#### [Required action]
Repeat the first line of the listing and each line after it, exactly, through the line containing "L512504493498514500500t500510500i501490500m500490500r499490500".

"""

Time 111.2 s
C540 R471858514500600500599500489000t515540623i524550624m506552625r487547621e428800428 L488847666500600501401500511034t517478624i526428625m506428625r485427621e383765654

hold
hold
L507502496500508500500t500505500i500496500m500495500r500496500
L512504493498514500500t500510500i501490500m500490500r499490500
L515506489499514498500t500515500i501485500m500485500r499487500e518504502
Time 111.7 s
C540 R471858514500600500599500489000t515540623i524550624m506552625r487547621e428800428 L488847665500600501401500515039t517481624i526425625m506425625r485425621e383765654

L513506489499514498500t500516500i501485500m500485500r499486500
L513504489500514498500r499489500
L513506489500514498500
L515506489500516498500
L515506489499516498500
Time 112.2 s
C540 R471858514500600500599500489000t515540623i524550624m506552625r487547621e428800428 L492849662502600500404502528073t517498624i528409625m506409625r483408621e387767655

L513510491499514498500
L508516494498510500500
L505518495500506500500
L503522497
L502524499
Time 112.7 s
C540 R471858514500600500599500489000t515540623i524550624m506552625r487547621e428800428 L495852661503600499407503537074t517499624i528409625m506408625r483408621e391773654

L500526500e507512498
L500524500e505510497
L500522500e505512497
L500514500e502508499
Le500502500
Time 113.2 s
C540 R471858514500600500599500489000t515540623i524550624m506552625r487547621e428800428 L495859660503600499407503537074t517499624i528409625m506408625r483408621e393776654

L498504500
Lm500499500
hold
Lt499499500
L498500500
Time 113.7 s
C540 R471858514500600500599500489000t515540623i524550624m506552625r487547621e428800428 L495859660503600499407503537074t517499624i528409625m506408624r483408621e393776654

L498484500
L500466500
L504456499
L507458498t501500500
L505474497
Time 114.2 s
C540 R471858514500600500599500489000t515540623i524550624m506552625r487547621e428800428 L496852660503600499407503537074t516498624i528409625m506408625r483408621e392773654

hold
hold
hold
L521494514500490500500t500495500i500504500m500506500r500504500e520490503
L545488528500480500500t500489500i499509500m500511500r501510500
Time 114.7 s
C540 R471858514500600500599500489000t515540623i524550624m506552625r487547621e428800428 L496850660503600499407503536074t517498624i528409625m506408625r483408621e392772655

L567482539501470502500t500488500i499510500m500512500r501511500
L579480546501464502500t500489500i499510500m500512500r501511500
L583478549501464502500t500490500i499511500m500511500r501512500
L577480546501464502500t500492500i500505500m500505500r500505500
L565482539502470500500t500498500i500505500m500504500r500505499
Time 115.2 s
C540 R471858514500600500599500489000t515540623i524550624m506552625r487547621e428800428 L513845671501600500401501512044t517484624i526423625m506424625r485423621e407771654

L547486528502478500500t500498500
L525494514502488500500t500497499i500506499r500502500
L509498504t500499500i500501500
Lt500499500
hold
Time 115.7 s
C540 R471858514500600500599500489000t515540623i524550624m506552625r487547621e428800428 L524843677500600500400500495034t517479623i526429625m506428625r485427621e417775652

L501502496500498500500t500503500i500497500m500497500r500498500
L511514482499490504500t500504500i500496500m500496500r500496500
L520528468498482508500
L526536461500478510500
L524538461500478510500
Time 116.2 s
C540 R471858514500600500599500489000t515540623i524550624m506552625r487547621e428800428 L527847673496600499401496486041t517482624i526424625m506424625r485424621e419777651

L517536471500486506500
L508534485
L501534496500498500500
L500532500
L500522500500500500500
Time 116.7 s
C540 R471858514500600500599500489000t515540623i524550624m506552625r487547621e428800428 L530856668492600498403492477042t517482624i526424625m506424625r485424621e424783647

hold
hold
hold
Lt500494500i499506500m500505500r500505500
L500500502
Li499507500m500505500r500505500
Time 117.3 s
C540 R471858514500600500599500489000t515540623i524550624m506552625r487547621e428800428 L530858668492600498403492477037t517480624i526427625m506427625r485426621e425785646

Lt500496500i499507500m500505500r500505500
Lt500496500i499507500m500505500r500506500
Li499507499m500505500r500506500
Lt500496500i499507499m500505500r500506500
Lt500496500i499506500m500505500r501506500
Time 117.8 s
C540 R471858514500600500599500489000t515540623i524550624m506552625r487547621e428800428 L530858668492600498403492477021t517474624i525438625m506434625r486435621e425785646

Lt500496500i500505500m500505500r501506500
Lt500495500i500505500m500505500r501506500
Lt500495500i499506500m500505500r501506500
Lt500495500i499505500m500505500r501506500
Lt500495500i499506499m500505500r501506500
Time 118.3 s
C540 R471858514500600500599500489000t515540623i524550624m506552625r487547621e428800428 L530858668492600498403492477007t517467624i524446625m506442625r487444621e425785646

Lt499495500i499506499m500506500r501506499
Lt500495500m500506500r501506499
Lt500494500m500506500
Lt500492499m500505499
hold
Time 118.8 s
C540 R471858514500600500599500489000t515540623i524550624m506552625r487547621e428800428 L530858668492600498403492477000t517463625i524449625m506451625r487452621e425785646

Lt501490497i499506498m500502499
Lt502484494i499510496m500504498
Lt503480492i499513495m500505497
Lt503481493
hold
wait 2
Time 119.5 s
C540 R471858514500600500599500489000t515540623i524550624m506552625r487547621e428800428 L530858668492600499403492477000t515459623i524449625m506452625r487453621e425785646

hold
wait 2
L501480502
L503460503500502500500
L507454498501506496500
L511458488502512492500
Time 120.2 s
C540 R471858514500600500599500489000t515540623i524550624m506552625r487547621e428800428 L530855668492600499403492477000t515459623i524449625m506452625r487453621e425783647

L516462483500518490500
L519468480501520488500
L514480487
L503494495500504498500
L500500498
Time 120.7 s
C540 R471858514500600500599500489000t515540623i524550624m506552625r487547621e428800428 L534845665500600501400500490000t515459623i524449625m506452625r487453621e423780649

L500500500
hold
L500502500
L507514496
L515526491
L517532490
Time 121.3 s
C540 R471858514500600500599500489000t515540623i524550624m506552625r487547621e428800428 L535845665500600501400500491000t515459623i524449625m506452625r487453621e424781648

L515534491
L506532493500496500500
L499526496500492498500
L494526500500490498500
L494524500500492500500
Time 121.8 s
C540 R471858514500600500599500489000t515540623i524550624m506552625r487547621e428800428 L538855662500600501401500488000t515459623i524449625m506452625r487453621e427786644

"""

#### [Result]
Time 111.2 s
C540 R471858514500600500599500489000t515540623i524550624m506552625r487547621e428800428 L488847666500600501401500511034t517478624i526428625m506428625r485427621e383765654

hold
hold
L507502496500508500500t500505500i500496500m500495500r500496500
L512504493498514500500t500510500i501490500m500490500r499490500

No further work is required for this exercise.